To ground our analysis of pseudo-autobiographies in the conventions of actual early modern life writing, we will open the course by reading the life narrative of Luisa de Carvajal y Mendoza, a member of a high noble family who went to England in perilous times and was imprisoned there for Catholic proselytizing. Most of the course, however, will deal with the picaresque novel, a type of fictional narration that focuses on the inglorious side of imperial Spain: the stories of impoverished waifs and beggars, tricksters and scoundrels, sex workers and adventurers.
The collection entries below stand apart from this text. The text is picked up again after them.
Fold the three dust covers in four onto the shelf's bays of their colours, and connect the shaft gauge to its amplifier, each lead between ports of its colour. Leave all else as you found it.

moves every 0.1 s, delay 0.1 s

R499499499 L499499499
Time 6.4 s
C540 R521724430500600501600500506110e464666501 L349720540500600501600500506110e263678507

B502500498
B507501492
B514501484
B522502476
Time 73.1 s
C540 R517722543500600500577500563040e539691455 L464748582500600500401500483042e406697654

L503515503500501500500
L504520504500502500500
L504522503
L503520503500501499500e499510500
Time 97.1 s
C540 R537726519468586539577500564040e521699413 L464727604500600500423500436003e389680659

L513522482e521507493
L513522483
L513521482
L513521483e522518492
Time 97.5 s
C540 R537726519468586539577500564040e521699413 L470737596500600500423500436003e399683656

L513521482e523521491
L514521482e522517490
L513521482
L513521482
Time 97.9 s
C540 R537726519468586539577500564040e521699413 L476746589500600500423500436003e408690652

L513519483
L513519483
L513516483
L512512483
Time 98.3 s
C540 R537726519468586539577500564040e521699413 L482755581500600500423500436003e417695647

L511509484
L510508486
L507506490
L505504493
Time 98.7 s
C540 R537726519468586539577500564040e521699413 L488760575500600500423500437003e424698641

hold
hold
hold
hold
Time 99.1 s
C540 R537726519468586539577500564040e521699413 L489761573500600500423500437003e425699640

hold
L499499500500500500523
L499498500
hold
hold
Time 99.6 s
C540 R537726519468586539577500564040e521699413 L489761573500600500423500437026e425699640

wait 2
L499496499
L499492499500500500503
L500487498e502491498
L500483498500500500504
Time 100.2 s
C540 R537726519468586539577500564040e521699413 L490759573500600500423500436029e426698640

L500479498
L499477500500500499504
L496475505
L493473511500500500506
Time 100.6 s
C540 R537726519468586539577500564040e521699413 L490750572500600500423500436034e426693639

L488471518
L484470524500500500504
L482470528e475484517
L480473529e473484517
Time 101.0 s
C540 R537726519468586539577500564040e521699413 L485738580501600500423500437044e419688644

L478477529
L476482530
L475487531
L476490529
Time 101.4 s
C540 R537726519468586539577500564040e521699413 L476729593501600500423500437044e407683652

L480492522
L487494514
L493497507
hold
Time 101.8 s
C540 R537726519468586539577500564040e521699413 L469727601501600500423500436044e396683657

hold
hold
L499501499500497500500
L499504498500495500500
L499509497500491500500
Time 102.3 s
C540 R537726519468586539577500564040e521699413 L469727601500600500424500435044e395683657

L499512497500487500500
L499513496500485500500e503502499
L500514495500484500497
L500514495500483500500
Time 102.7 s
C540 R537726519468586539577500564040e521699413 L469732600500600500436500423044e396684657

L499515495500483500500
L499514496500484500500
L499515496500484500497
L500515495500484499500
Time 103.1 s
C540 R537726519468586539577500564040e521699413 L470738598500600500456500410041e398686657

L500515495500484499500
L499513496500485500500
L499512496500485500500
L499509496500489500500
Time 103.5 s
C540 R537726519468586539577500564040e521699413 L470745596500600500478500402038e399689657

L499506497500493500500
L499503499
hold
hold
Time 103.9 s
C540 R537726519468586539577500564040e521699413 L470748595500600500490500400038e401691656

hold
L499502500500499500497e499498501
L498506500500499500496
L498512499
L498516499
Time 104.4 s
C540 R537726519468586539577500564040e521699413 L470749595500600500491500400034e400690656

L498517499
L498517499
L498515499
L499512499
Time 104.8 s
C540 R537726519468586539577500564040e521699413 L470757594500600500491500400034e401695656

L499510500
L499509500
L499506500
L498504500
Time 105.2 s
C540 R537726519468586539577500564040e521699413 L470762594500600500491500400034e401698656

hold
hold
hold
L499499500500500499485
In addition to the primary texts, students will read a sampling of theoretical articles and case studies on life writing and autobiography, and an important scholarly monograph on the debates about the causes and potential remedies for poverty in Spain at the time. The first fictional work we will take up is the anonymous Lazarillo de Tormes, which some critics consider a “precursor” to more canonical exemplars of the picaresque genre, such as Mateo Aleman’s The Rogue (Guzmán de Alfarache), Francisco de Quevedo’s The Grifter (El Buscón), and The Spanish Jilt, mentioned above. Miguel de Cervantes never wrote a picaresque novel, but he did write two short pieces of fiction that participate in the picaresque genre. We will read both “Rinconete and Cortadillo” and “Dialogue between Scipio and Berganze, dogs of the Hospital of the Resurrection in the city of Valladolid” in this course. Finally, students will see how Spain’s picaresque novel “goes transatlantic” by reading a recent translation of The Misfortunes of Alonso Ramírez, The True Adventures of a Spanish American with 17th-Century Pirates, one of several well-known picaresque-style narratives situated and written in Latin America. For the final project, students will carry out research that might lead to an in-depth analysis of a particular picaresque novel, or a comparison between one of these and another kind of life writing, such as that of Spanish soldiers (see Miguel Martínez, Front Lines: Soldiers’ Writing in the Early Modern Hispanic World). Because the Spanish picaresque was influential for authors like Defoe, Smollett, Fielding, Byron and Dickens, it is easy to envision a final research paper that is comparative or interdisciplinary in nature.